Penilaian untuk tingkat SMP-MTs dilakukan oleh 3 (tiga)
orang juri, Nurnakhudin, BY.Handoko dan Nurrokhim, sedangkan untuk juri tingkat
SMA, MA, SMK terdiri dari Indriotomo
Brigandono (Jakarta) Aris Panji dan Ary Susanto,SE. dengan driteria penilaian yang
meliputi penghayatan, vokal dan penampilan.
Adapun
hasil kejuaraan pada lomba tersebut untuk tingkat SMP-MTs adalah juara 1 SMP Neg. 2 Kutowinangun atas nama Ulfatun
Hikmah, juara 2 MTs Neg. 1 Kebumen atas nama Romana Aulia Al, Juara 3 MTs Neg.
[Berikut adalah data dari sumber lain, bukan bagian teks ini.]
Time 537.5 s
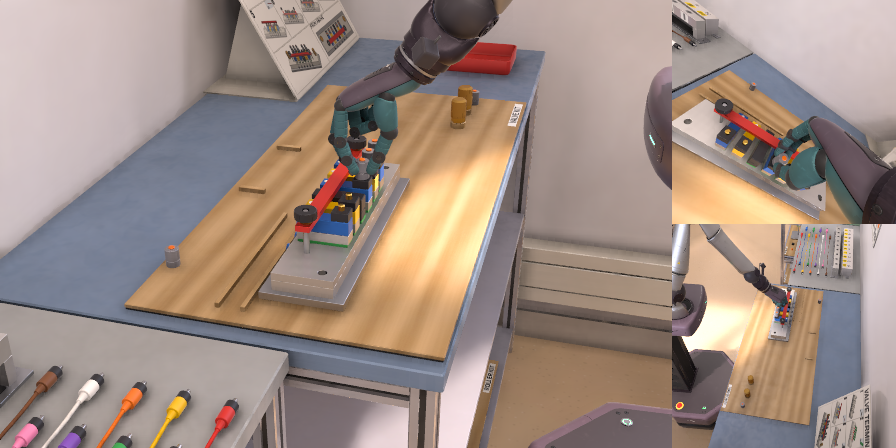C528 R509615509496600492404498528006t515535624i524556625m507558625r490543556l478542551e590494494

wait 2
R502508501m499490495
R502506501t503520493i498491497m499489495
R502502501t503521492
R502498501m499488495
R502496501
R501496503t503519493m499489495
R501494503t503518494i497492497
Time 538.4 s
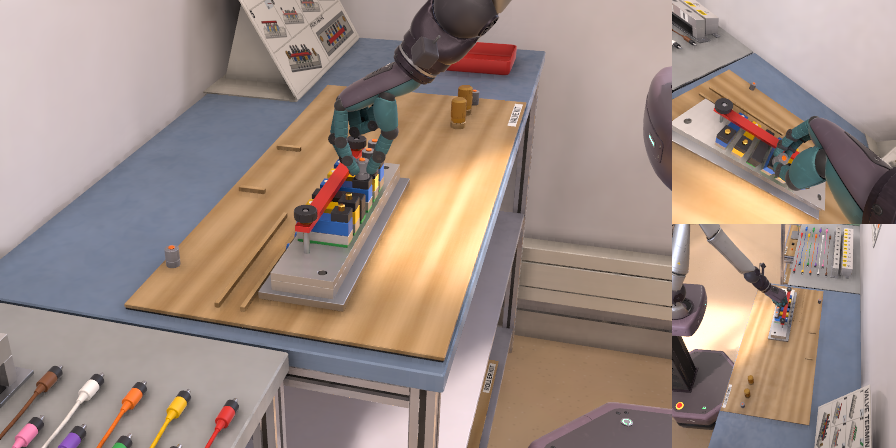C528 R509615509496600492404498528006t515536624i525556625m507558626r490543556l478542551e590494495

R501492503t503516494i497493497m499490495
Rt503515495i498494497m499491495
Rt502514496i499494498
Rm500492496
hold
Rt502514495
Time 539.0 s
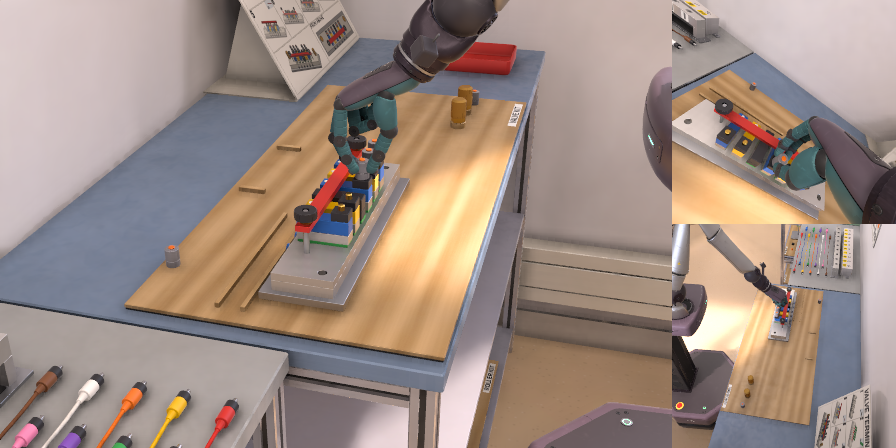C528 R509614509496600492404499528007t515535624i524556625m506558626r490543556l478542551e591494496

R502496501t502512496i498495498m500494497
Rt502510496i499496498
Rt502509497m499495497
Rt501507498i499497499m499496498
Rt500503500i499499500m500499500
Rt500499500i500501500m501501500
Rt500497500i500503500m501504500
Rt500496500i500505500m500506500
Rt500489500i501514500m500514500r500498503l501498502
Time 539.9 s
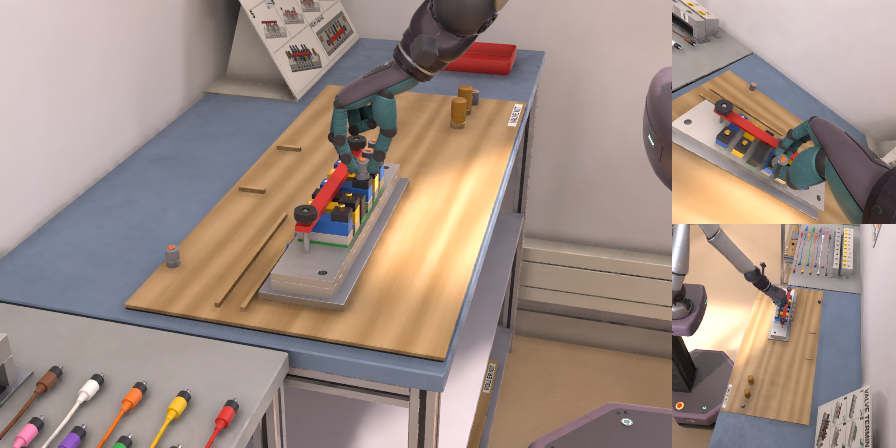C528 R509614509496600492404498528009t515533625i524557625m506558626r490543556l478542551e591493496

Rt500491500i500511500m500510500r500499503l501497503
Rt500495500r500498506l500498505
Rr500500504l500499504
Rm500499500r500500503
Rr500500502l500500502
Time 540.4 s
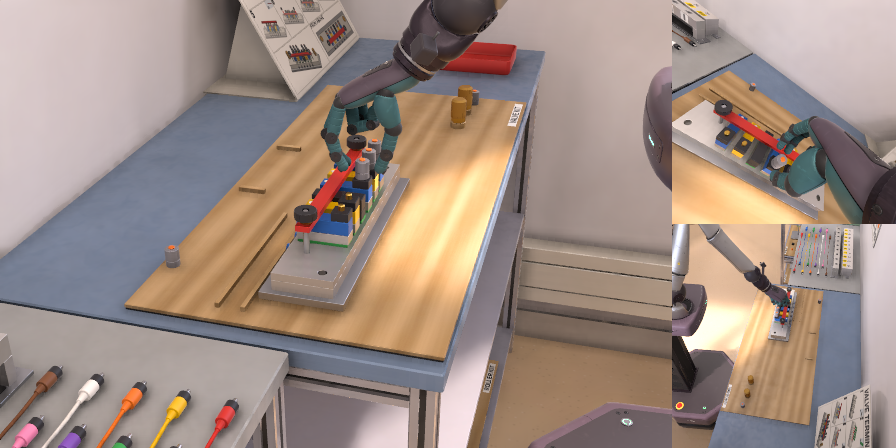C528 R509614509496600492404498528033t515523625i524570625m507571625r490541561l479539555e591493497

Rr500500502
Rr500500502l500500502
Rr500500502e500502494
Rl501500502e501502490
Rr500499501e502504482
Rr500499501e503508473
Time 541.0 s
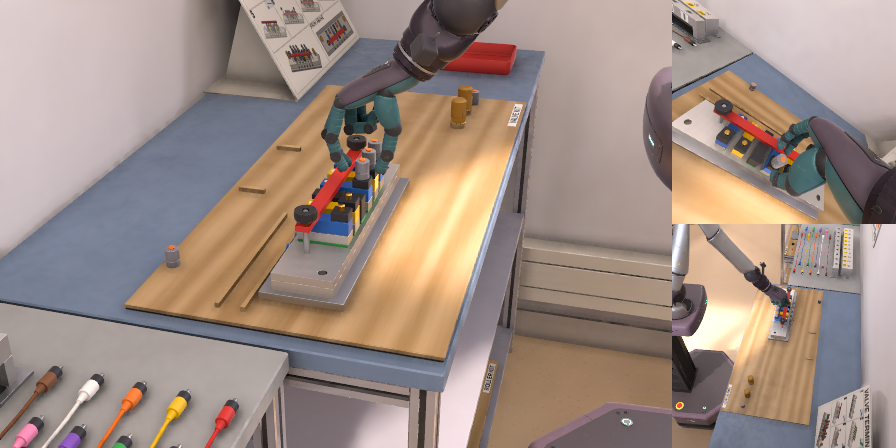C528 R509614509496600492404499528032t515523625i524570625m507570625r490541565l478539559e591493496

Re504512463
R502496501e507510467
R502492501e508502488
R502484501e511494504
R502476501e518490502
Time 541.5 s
1 Kebumen atas nama Nadia Aulia Zahra, juara harapan 1 SMP Neg. 7 Kebumen atas
nama Arbangi Khaerul Umam, juara harapan 2 SMP Neg. 7 Kebumen atas nama Hawina
Wifaqo dan juara harapan 3 SMP Neg. 1
Prembun atas nama Fara Attira Sutrisno.
Kemudian
juara untuk tingkat SMA/SMK /MA sebagai berikut juara 1 SMA Neg. 1 Kebumen atas
nama Fatirahma Cahya Dewi, juara 2 SMA
Neg. 2 Kebumen atas nama Riky Febrianto, juara 3 SMK Ma’arif 4 Kebumen atas
nama Peni Agustin juara harapan 1 SMK Neg. 1 Karangayar atas nama, Nurul
Fitria, juara harapan 2 SMA Neg. 1 Prembun atas nama Lika Indriyani, juara
harapan 3 SMA Neg. 1 Kebumen atas nama Nur Fatimah.